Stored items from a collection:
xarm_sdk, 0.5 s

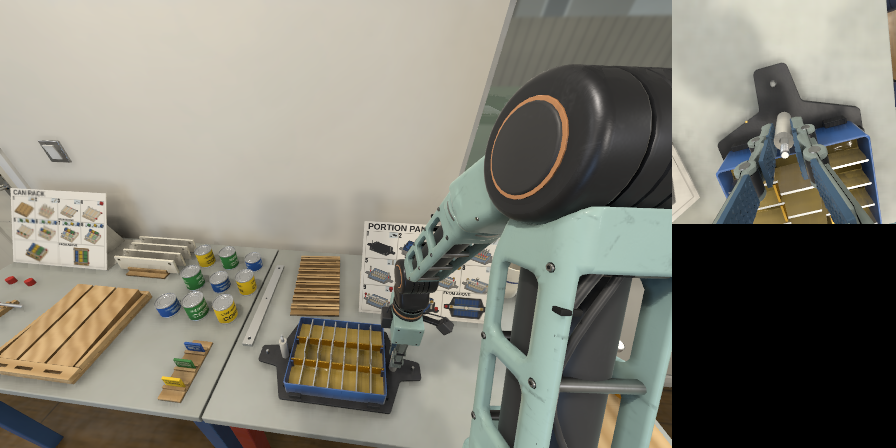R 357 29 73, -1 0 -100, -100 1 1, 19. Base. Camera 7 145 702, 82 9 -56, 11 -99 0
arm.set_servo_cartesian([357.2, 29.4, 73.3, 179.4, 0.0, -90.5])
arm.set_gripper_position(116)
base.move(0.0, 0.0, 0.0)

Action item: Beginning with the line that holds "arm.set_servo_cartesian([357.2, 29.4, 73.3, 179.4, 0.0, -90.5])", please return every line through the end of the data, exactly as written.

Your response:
arm.set_servo_cartesian([357.2, 29.4, 73.3, 179.4, 0.0, -90.5])
arm.set_gripper_position(116)
base.move(0.0, 0.0, 0.0)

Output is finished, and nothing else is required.